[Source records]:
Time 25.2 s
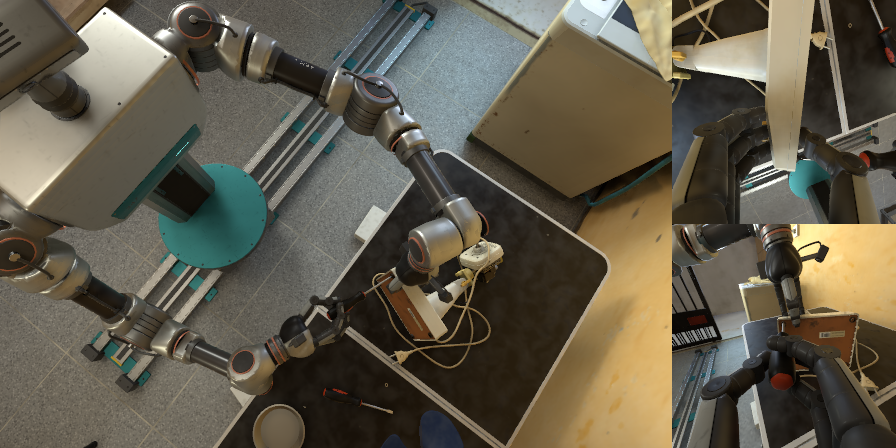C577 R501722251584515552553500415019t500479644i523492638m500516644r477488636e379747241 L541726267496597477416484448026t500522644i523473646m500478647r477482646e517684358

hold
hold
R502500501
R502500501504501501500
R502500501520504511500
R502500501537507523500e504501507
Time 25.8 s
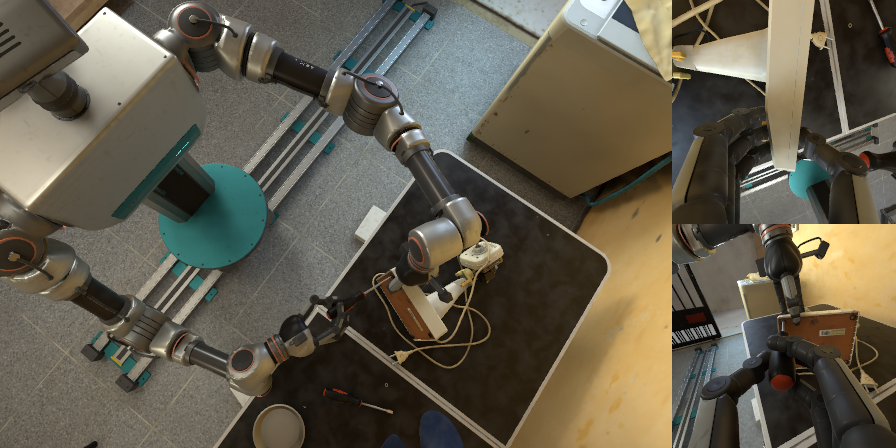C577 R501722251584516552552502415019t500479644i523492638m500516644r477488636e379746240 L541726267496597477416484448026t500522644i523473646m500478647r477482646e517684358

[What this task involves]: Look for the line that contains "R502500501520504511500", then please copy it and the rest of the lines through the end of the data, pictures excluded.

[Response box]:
R502500501520504511500
R502500501537507523500e504501507
Time 25.8 s
C577 R501722251584516552552502415019t500479644i523492638m500516644r477488636e379746240 L541726267496597477416484448026t500522644i523473646m500478647r477482646e517684358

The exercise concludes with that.